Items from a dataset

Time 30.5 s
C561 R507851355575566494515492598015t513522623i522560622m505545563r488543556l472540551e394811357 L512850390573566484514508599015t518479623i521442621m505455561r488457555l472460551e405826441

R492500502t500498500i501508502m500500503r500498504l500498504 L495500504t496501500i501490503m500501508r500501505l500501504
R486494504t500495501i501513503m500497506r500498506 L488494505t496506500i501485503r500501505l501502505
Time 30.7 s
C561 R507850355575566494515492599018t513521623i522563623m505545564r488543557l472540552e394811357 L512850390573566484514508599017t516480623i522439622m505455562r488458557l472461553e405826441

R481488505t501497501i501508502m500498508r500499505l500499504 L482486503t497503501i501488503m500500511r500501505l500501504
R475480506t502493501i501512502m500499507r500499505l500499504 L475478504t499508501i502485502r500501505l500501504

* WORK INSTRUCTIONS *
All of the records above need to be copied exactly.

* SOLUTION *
Time 30.5 s
C561 R507851355575566494515492598015t513522623i522560622m505545563r488543556l472540551e394811357 L512850390573566484514508599015t518479623i521442621m505455561r488457555l472460551e405826441

R492500502t500498500i501508502m500500503r500498504l500498504 L495500504t496501500i501490503m500501508r500501505l500501504
R486494504t500495501i501513503m500497506r500498506 L488494505t496506500i501485503r500501505l501502505
Time 30.7 s
C561 R507850355575566494515492599018t513521623i522563623m505545564r488543557l472540552e394811357 L512850390573566484514508599017t516480623i522439622m505455562r488458557l472461553e405826441

R481488505t501497501i501508502m500498508r500499505l500499504 L482486503t497503501i501488503m500500511r500501505l500501504
R475480506t502493501i501512502m500499507r500499505l500499504 L475478504t499508501i502485502r500501505l500501504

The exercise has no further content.